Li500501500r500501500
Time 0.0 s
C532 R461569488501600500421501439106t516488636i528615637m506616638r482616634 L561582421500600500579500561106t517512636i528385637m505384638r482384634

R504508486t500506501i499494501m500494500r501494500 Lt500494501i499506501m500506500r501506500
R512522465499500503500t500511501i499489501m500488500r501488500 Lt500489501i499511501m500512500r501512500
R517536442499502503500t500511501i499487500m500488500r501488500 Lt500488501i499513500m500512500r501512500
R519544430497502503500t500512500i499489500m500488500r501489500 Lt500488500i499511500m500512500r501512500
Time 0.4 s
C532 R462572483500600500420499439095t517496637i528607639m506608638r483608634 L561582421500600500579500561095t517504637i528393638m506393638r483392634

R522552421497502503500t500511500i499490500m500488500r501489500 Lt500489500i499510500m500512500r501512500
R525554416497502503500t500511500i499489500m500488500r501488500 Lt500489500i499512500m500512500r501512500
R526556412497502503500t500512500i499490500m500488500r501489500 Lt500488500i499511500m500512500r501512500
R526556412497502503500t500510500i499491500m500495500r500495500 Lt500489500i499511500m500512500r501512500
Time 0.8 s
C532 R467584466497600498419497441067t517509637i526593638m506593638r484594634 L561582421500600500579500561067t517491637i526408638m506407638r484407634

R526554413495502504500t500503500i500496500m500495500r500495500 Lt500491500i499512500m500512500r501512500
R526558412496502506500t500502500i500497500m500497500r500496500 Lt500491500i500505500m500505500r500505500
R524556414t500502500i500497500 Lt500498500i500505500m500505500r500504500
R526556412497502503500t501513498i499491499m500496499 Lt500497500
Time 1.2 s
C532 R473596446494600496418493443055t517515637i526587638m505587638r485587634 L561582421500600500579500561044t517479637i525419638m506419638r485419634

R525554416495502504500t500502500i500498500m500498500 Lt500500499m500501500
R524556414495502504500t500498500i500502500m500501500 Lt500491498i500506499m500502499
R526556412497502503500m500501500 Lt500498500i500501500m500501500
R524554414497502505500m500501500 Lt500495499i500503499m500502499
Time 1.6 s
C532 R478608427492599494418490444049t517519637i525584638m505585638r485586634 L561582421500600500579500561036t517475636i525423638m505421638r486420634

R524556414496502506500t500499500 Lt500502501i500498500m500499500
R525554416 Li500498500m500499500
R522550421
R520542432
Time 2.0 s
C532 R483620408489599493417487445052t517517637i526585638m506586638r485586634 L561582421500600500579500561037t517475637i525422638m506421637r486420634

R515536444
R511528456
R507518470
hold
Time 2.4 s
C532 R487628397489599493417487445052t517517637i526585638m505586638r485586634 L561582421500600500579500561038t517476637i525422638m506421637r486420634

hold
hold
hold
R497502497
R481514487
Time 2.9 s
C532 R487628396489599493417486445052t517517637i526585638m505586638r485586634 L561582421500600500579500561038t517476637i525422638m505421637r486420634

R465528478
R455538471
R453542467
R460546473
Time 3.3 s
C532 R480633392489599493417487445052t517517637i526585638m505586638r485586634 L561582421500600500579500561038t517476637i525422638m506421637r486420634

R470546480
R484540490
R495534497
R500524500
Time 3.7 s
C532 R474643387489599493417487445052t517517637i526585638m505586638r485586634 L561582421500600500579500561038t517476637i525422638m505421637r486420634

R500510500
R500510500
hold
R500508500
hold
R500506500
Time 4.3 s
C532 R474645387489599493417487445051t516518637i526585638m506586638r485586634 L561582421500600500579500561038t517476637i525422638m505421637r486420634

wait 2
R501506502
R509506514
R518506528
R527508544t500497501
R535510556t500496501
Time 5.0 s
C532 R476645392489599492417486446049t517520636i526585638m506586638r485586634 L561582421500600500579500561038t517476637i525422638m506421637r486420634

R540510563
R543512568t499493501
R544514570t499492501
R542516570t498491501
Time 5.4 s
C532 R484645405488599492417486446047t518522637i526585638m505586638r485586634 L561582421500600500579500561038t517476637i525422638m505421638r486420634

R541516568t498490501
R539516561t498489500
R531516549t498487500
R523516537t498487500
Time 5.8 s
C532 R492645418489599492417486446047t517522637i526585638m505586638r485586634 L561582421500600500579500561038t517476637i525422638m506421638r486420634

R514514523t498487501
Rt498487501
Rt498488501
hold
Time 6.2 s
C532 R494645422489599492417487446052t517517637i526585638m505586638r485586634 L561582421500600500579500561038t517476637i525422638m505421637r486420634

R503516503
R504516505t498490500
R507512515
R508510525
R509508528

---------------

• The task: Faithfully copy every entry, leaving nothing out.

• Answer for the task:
Li500501500r500501500
Time 0.0 s
C532 R461569488501600500421501439106t516488636i528615637m506616638r482616634 L561582421500600500579500561106t517512636i528385637m505384638r482384634

R504508486t500506501i499494501m500494500r501494500 Lt500494501i499506501m500506500r501506500
R512522465499500503500t500511501i499489501m500488500r501488500 Lt500489501i499511501m500512500r501512500
R517536442499502503500t500511501i499487500m500488500r501488500 Lt500488501i499513500m500512500r501512500
R519544430497502503500t500512500i499489500m500488500r501489500 Lt500488500i499511500m500512500r501512500
Time 0.4 s
C532 R462572483500600500420499439095t517496637i528607639m506608638r483608634 L561582421500600500579500561095t517504637i528393638m506393638r483392634

R522552421497502503500t500511500i499490500m500488500r501489500 Lt500489500i499510500m500512500r501512500
R525554416497502503500t500511500i499489500m500488500r501488500 Lt500489500i499512500m500512500r501512500
R526556412497502503500t500512500i499490500m500488500r501489500 Lt500488500i499511500m500512500r501512500
R526556412497502503500t500510500i499491500m500495500r500495500 Lt500489500i499511500m500512500r501512500
Time 0.8 s
C532 R467584466497600498419497441067t517509637i526593638m506593638r484594634 L561582421500600500579500561067t517491637i526408638m506407638r484407634

R526554413495502504500t500503500i500496500m500495500r500495500 Lt500491500i499512500m500512500r501512500
R526558412496502506500t500502500i500497500m500497500r500496500 Lt500491500i500505500m500505500r500505500
R524556414t500502500i500497500 Lt500498500i500505500m500505500r500504500
R526556412497502503500t501513498i499491499m500496499 Lt500497500
Time 1.2 s
C532 R473596446494600496418493443055t517515637i526587638m505587638r485587634 L561582421500600500579500561044t517479637i525419638m506419638r485419634

R525554416495502504500t500502500i500498500m500498500 Lt500500499m500501500
R524556414495502504500t500498500i500502500m500501500 Lt500491498i500506499m500502499
R526556412497502503500m500501500 Lt500498500i500501500m500501500
R524554414497502505500m500501500 Lt500495499i500503499m500502499
Time 1.6 s
C532 R478608427492599494418490444049t517519637i525584638m505585638r485586634 L561582421500600500579500561036t517475636i525423638m505421638r486420634

R524556414496502506500t500499500 Lt500502501i500498500m500499500
R525554416 Li500498500m500499500
R522550421
R520542432
Time 2.0 s
C532 R483620408489599493417487445052t517517637i526585638m506586638r485586634 L561582421500600500579500561037t517475637i525422638m506421637r486420634

R515536444
R511528456
R507518470
hold
Time 2.4 s
C532 R487628397489599493417487445052t517517637i526585638m505586638r485586634 L561582421500600500579500561038t517476637i525422638m506421637r486420634

hold
hold
hold
R497502497
R481514487
Time 2.9 s
C532 R487628396489599493417486445052t517517637i526585638m505586638r485586634 L561582421500600500579500561038t517476637i525422638m505421637r486420634

R465528478
R455538471
R453542467
R460546473
Time 3.3 s
C532 R480633392489599493417487445052t517517637i526585638m505586638r485586634 L561582421500600500579500561038t517476637i525422638m506421637r486420634

R470546480
R484540490
R495534497
R500524500
Time 3.7 s
C532 R474643387489599493417487445052t517517637i526585638m505586638r485586634 L561582421500600500579500561038t517476637i525422638m505421637r486420634

R500510500
R500510500
hold
R500508500
hold
R500506500
Time 4.3 s
C532 R474645387489599493417487445051t516518637i526585638m506586638r485586634 L561582421500600500579500561038t517476637i525422638m505421637r486420634

wait 2
R501506502
R509506514
R518506528
R527508544t500497501
R535510556t500496501
Time 5.0 s
C532 R476645392489599492417486446049t517520636i526585638m506586638r485586634 L561582421500600500579500561038t517476637i525422638m506421637r486420634

R540510563
R543512568t499493501
R544514570t499492501
R542516570t498491501
Time 5.4 s
C532 R484645405488599492417486446047t518522637i526585638m505586638r485586634 L561582421500600500579500561038t517476637i525422638m505421638r486420634

R541516568t498490501
R539516561t498489500
R531516549t498487500
R523516537t498487500
Time 5.8 s
C532 R492645418489599492417486446047t517522637i526585638m505586638r485586634 L561582421500600500579500561038t517476637i525422638m506421638r486420634

R514514523t498487501
Rt498487501
Rt498488501
hold
Time 6.2 s
C532 R494645422489599492417487446052t517517637i526585638m505586638r485586634 L561582421500600500579500561038t517476637i525422638m505421637r486420634

R503516503
R504516505t498490500
R507512515
R508510525
R509508528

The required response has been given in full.